Functional, transcriptional, and microbial shifts associated with healthy pulmonary aging: insights from rhesus macaques.

Older individuals are at increased risk of developing severe respiratory infections due to age-related changes in the immunological, microbial, and functional landscape of the lung. A more comprehensive understanding of these changes and their implications for antimicrobial function is urgently needed. However, our understanding of the impact of age on the respiratory tract remains limited as samples from healthy humans are challenging to obtain and confounding variables such as smoking and environmental pollutant exposure make it difficult to assess the true impact of aging. On the other hand, studies in rodent models are complicated by their specific pathogen free status. In this study, we utilize a rhesus macaque model of healthy aging to examine the functional, immunological, and microbial consequences of aging in the lunglung using an array of molecular (scRNA-seq, 16S microbiome profiling), immunological (flow cytometry, intra-cellular cytokine staining) and functional (pulmonary fitness testing) assays.
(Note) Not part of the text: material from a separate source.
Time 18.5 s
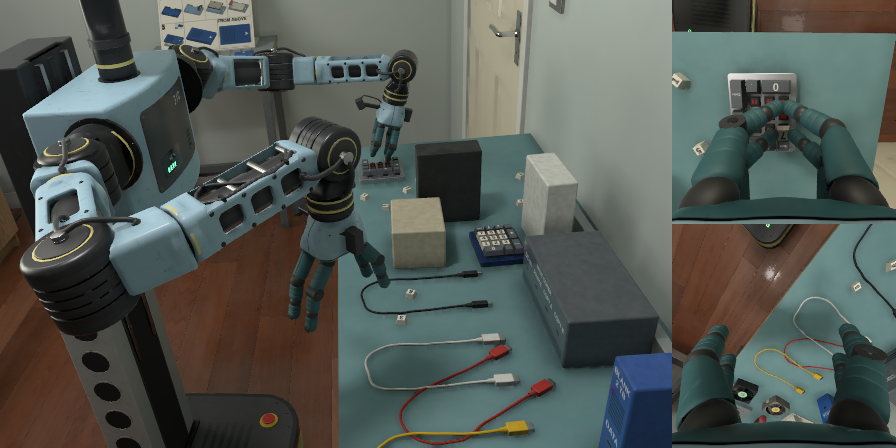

Pulmonary function testing in this large (n=34 adult, n=49 aged) cross-sectional study established age and sex differences similar to humans supporting the translational accuracy of this model. Interestingly, the lung microbiome of many animals was dominated by a single microbe, Troperyma spp., the prevalence of which decreased with age. Additionally, an increased abundance of myeloid cells (alveolar and infiltrating macrophages) and a concomitant decrease in T-cells was also observed in aged animals. Single cell RNA sequencing indicated a transcriptional shift in the pulmonary CD8+ T-cell population from GRZMB expressing cells to IFN expressing cells, while frequency of IL-1B expressing alveolar macrophages was significantly reduced. These data provide a comprehensive picture of the functional, microbial and immunological changes of the lung in healthy macaque aging and provide insight into the increased prevalence and severity of respiratory disease in the elderly.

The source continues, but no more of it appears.